A passionate debate ensued on newspaper pages, the airwaves, and social media feeds. Some commentators depicted the participants in rolezinhos as scoundrels who disturbed the peace. Others criticized shopping malls and shop owners for their prejudiced attitude against poor people. There were also those who celebrated rolezinhos as a sign of the triumph of capitalism and that low-income Brazilians, like everyone else, just aspired to a consumerist extravaganza.

In my research, I identified those media frames and quantified their relative importance in the public debate. I used Media Cloud—a tool developed by the Berkman Center for Internet and Society, at Harvard—to create a corpus of the online articles on this topic. At that time, Media Cloud was not adapted to the Brazilian media ecosystem. I had to add a collection of the most important media sources in Brazil. In doing so, I created a road map for other foreign researchers who wanted to use Media Cloud to study media environments where English was not the dominant language.

I used a semi-automated method to identify the media frames in my corpus. It entailed first manually coding the texts and then performing a hierarchical clustering analysis. For each one of the texts in my corpus, I also retrieved the corresponding Facebook engagement. Social media figures thus became my proxy for relevance of a commentary or news piece on this topic. Then, I interviewed the most influential content producers to understand their media strategy.

My master’s thesis can be downloaded here.

Methods: Hierarchical clustering, semi-automated content analysis, qualitative coding, in-depth interviews.

Tools: R, Python, Facebook API.

Source code (GitHub): Web scraping, API communication, database management, statistical analysis.

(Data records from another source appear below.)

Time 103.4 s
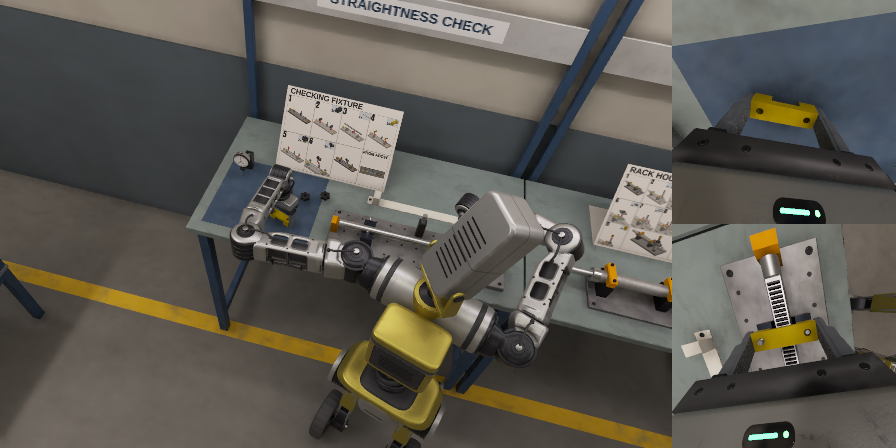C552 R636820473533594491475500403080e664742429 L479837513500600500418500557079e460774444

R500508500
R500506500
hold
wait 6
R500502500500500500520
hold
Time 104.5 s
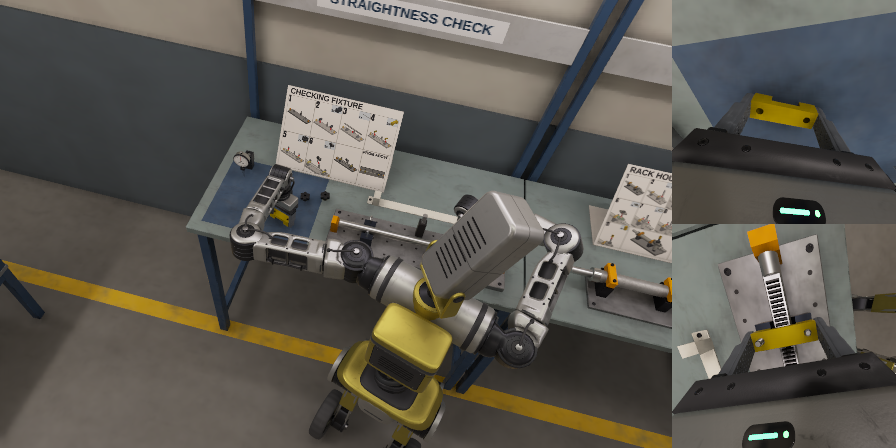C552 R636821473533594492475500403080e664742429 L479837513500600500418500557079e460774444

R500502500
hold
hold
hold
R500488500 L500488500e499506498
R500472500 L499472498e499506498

Memories From the East: Migrants Who Sought Shelter in Brazil in the Wake of Nazism and Stalinism

In contrast with my later research projects, my undergraduate thesis did not involve any computational methods. It was an oral history of people who migrated to Brazil from Eastern Europe fleeing from misery and persecution under the Nazi occupation or behind the iron curtain.

I conducted a dozen in-depth interviews with immigrants who moved to Brazil in the mid-twentieth century. They came from Russia, Croatia, Hungary, Lithuania, Romania, Slovenia, and Poland. My undergraduate thesis is available in Portuguese.

Methods: Oral history, in-depth interviews, archival research.